James Noble kjx at ecs.vuw.ac.nz
Mon Apr 1 03:38:01 PDT 2013


Hi all 

earlier Philippe Kruchten posted this:

> Set of primes numbers between 1 and 100 in SETL:
> print ( { x : x in 2..100 | not exists y in [ 2 .. x-1] | x mod y = 0 } )
> 
> How do you do this in Grace?

So after thinking a bit, I came up with this:

(2..100).select { x-> (2..(x-1)).none { y->  (x%y) == 0 }}

which doesn't work because we don't have a good collection protocol yet.

It was heavily inspired by the Ruby extensions to Smalltalk collections.
This runs on irb on my mac:

(2..100).select {|x| (2..x-1).none? {|y| x%y==0 }}

Grace needs more parentheses because we don't have much operator precedence,
and our blocks are "v->" rather than "|v|". Otherwise, in lots of ways we are similar to Ruby.

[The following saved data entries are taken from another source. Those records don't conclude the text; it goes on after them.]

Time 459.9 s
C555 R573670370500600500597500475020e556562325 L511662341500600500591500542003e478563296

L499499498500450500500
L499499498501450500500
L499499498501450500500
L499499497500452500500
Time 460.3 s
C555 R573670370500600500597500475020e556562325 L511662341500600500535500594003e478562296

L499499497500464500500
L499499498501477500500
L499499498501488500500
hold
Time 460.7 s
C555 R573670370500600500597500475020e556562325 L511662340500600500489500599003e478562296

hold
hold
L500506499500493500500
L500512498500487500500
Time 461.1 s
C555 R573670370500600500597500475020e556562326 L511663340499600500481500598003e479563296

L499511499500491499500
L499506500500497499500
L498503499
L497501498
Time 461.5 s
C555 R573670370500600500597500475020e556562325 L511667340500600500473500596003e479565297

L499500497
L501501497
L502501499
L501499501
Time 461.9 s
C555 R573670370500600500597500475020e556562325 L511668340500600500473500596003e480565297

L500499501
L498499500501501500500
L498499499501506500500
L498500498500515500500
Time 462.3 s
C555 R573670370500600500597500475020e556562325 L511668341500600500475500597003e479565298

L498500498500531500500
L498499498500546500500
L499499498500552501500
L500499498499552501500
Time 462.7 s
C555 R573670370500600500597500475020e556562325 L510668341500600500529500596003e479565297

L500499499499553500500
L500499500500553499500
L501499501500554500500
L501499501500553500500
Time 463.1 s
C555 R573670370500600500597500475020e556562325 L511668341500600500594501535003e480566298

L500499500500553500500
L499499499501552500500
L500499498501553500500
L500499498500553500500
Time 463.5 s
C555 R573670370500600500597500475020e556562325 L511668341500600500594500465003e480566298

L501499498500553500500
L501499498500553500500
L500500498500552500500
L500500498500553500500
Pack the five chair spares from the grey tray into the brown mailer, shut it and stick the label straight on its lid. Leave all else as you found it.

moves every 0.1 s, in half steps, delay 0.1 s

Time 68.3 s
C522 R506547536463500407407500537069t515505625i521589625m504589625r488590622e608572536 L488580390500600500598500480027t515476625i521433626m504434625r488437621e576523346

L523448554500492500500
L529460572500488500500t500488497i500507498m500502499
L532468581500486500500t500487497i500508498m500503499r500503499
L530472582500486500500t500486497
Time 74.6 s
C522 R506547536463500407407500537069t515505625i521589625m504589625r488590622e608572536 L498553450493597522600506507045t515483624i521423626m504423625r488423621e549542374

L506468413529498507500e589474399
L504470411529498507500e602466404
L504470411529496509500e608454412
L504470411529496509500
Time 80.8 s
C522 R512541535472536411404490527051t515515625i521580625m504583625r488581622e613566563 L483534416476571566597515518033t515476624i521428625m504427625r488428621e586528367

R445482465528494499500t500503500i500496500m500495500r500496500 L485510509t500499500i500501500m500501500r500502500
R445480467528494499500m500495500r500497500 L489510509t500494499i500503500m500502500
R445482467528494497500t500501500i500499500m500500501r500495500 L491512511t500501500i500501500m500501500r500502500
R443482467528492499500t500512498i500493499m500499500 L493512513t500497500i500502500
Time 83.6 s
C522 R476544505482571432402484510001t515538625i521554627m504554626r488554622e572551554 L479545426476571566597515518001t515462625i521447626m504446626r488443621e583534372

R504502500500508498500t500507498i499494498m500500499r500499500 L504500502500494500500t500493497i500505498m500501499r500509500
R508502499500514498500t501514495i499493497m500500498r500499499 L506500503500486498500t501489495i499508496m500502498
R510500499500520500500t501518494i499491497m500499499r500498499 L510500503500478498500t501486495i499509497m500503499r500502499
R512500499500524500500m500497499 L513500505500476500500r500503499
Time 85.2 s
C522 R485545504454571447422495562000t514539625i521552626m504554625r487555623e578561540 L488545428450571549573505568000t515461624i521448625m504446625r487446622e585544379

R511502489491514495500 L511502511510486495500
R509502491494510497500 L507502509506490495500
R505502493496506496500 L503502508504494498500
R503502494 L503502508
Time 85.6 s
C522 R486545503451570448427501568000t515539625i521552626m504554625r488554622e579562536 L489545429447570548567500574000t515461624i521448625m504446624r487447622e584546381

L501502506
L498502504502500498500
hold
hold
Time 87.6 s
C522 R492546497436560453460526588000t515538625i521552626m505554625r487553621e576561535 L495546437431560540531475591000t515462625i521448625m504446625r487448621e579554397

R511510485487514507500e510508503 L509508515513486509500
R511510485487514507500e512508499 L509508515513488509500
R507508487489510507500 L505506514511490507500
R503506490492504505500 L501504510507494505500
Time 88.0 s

In Alloy, it would be something like 

all e : 2..100 |  no x : 2..x-1 |  

(assuming Alloy had ranges and numbers that work)
which lead me towards:

all (2..100) suchThat {x-> no (2..(x-1)) suchThat {y-> (x%y)==0 }}

or, shorter:  all (2..100) st {x-> no (2..(x-1)) st {y-> (x%y)==0 }}

which runs here, if you first cut and paste the definitions below.

http://homepages.ecs.vuw.ac.nz/~mwh/minigrace/js/

although I'm not at all sure "all()suchThat()" and "no()suchThat()" are consistent with regards to return type - "all" probably should be renamed back to "collect" or something. 

this is another case where Grace using only blocks, not macros, means we write

all (2..10) collect {x -> x * x}

rather than the more lisp-ish (or Wirth-ish, or "natural")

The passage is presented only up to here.